Literary Narrative
(from “The Glass Terrace” by Laila Anders)
When Elise first stepped onto the terrace of the old café, she felt as though she had wandered into a painting. The cracked mosaic tiles shimmered with reflected sunlight, and the awning—striped in faded (5)green—fluttered like a sail above the empty tables. She had not been back in this coastal town since before her mother’s illness.
The café had been their place: a quiet refuge where her mother would sip bitter espresso and read aloud from (10)her dog-eared poetry anthology, pausing occasionally to explain a metaphor or to laugh at her own translations. Elise, twelve then, had listened in silence, half-understanding, half-dreaming.
Now, at twenty-seven, she was back for the first time (15)since the funeral. The waiter, a gray-haired man with the same cautious politeness she remembered, barely recognized her until she said her mother’s name. Then his eyes softened.
“Always with her book,” he said. “You used to draw while she read.”

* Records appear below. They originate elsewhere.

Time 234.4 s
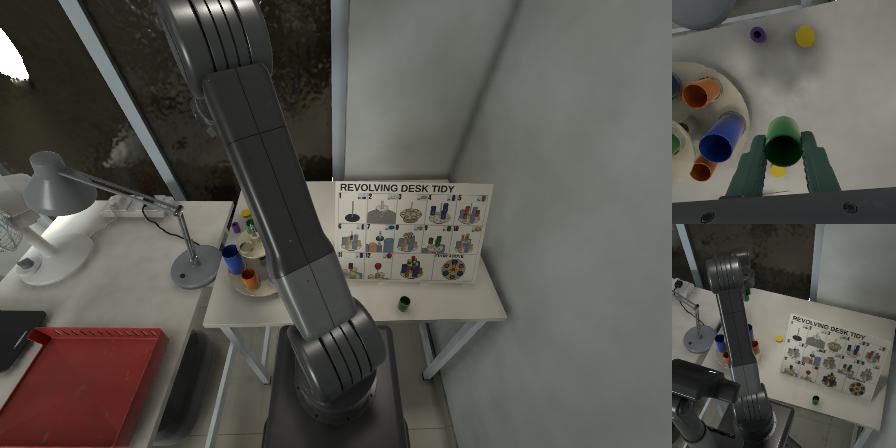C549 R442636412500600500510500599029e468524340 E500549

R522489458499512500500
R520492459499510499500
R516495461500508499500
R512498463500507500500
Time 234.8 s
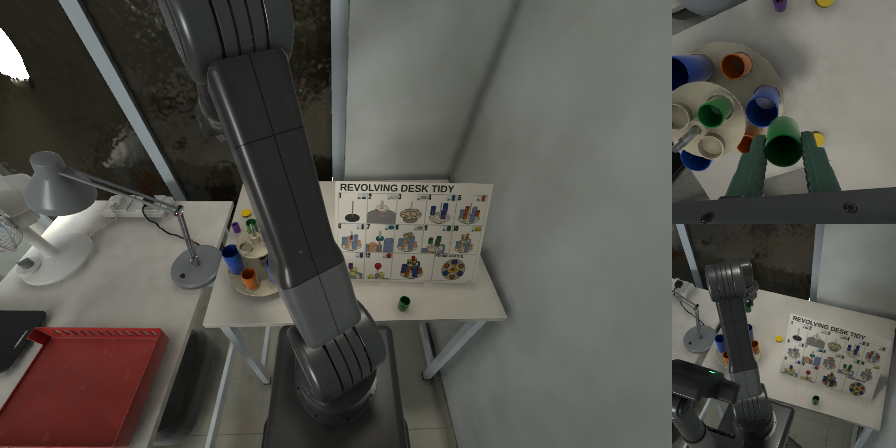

(20)Elise nodded. The sketchbook, she thought, had been lost years ago—left on a train or misplaced during one of her hurried moves. Yet standing there, she could almost feel the coarse paper beneath her fingers, smell the coffee mingling with the salt air.
(25)She ordered tea, though she disliked it, and sat by the railing. Below, the harbor bustled: fishermen calling, children chasing gulls. On the opposite shore, the mountains were faint and blue, dissolving into haze. She opened her notebook and began to write—(30)something she hadn’t done in months.

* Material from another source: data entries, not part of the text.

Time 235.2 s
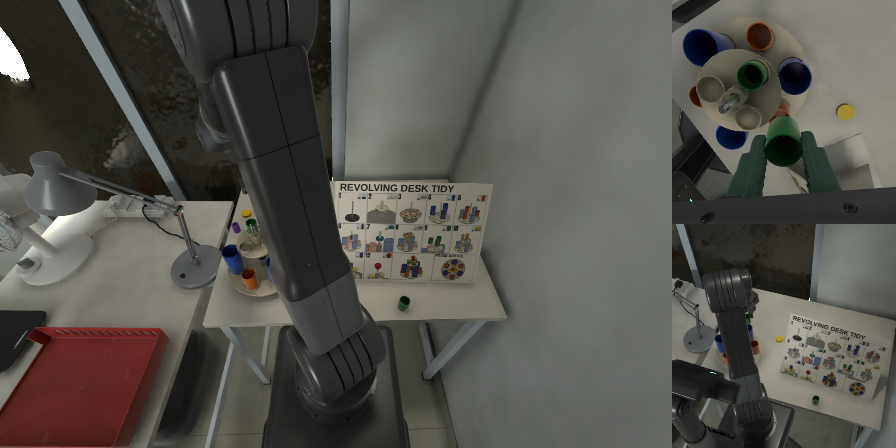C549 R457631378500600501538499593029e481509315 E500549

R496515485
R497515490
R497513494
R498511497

The words came slowly, but they came. She wrote about return and memory, about things that vanish and things that stay. When she paused, the waiter approached again with a small plate. On it lay a (35)biscuit, shaped like a seashell.
“For you,” he said. “Your mother’s favorite.”
Elise smiled. The sea breeze lifted the corner of her page, and she placed the biscuit there to keep it still. For a moment, it felt as though her mother were (40)sitting across from her once more, the anthology open, the verses carried away by the wind.